V1 introduces a false hypothesis, a faulty conclusion to Paul’s argument so far …. The Gospel means that God’s grace abounds where sin abounds -therefore we should continue in sin to enable more of God’s grace. Paul’s response is an emphatic “surely not” or “by no means” (v2) this would conflict with the fundamental narrative of the Gospel that we have died to sin and so have left it behind.
V3 To demonstrate this point, Paul introduces us to the concept of “faith union with Christ symbolised by the act of baptism. I can’t mention this verse without making the side point that the mode and timing of baptism which best reflects the imagery here is believer’s baptism by immersion. This is for two reasons: first, the baptism is reflecting the specific state of the recipient as one who has died with Christ and entered the new life of the Gospel. The imagery of death, burial and resurrection are vividly brought home as the believer is lowered into and under the water and raised back up out of it. So, first of all, we were baptized into Jesus’ death. Note that pushes us even further than the concept of substitute. Yes, Christ died on my behalf and in my place but there is a sense in which I share in his death. Furthermore, this picks up on the contrast we saw in chapter 5, if in a sense I died in and with Adam to God and to paradise, I now die with and in Christ to the life of rebellion in Satan’s kingdom of sin and death.
V4-5 The implication of sharing in Christ’s death is that we are also united in his resurrection.
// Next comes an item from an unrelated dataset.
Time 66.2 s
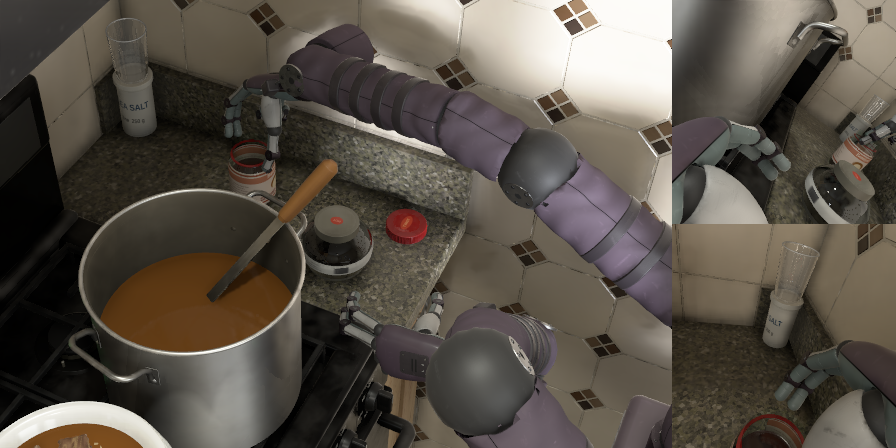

This is both about sharing physical resurrection so that there is a future dimension here as we look forward but it is also about the walk or life that we live now. Verse 4 also includes the fascinating phrase about Christ that he “was raised from the dead by the glory of the Father”. I think this points to God’s effortless majesty at work and also suggests that resurrection was fitting to the praise and glory of the Father so that he was triumphant and glorified meaning that Christ’ resurrection was inevitable.
So, who was it that died with Christ on the cross? V6 says that it was our “old self” or “old man.” This emphasises the discontinuity that exists between our pre and post conversion identities. I have a new status and identity in Christ. This emphasises how far away my guilt and sin has been removed. The power and affect of sin in our lives pre conversion is emphasised by the reference to our “sinful body” but in effect that no longer exists. This means that we are free. Sin enslaved us. One image we have seen throughout these chapters is of two kingdoms. It is though we lived in the kingdom of Satan and just as the Israelites were slaves to Pharoah in Egypt, so we too were slaves in that kingdom. Sin takes a hold of our lives, it masters and controls us, it uses us. Even as we believe thatwe are controlling our habits and desires, they are controlling and enslaving us.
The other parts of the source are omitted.